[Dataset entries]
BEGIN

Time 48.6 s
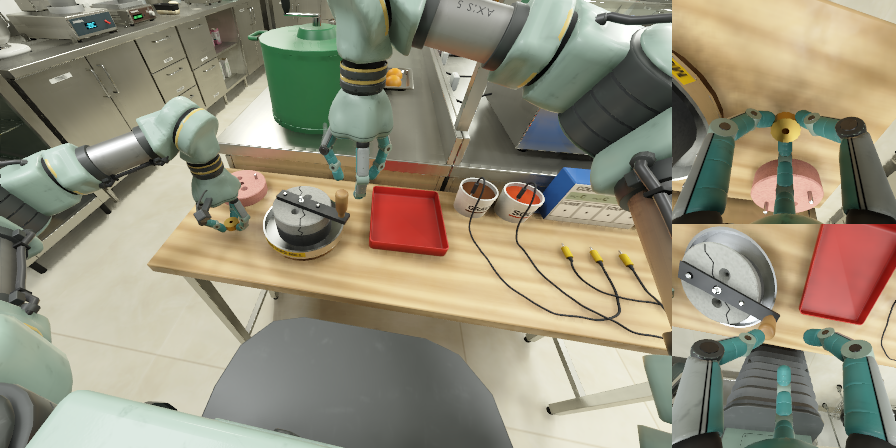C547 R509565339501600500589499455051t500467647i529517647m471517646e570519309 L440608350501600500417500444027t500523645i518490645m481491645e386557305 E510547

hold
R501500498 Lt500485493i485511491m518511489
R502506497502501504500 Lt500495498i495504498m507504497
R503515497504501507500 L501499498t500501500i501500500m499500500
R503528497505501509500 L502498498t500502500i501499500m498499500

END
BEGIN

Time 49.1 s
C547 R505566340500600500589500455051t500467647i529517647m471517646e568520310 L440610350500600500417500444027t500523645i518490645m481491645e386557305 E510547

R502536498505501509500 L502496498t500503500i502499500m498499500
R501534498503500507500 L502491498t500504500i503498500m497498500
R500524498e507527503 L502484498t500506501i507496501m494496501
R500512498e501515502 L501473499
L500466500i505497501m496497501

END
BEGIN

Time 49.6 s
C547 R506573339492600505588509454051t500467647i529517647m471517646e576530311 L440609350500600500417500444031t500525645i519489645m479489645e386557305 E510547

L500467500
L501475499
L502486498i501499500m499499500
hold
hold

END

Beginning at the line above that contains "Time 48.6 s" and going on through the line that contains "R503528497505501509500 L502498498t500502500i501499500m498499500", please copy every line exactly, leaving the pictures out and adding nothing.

Time 48.6 s
C547 R509565339501600500589499455051t500467647i529517647m471517646e570519309 L440608350501600500417500444027t500523645i518490645m481491645e386557305 E510547

hold
R501500498 Lt500485493i485511491m518511489
R502506497502501504500 Lt500495498i495504498m507504497
R503515497504501507500 L501499498t500501500i501500500m499500500
R503528497505501509500 L502498498t500502500i501499500m498499500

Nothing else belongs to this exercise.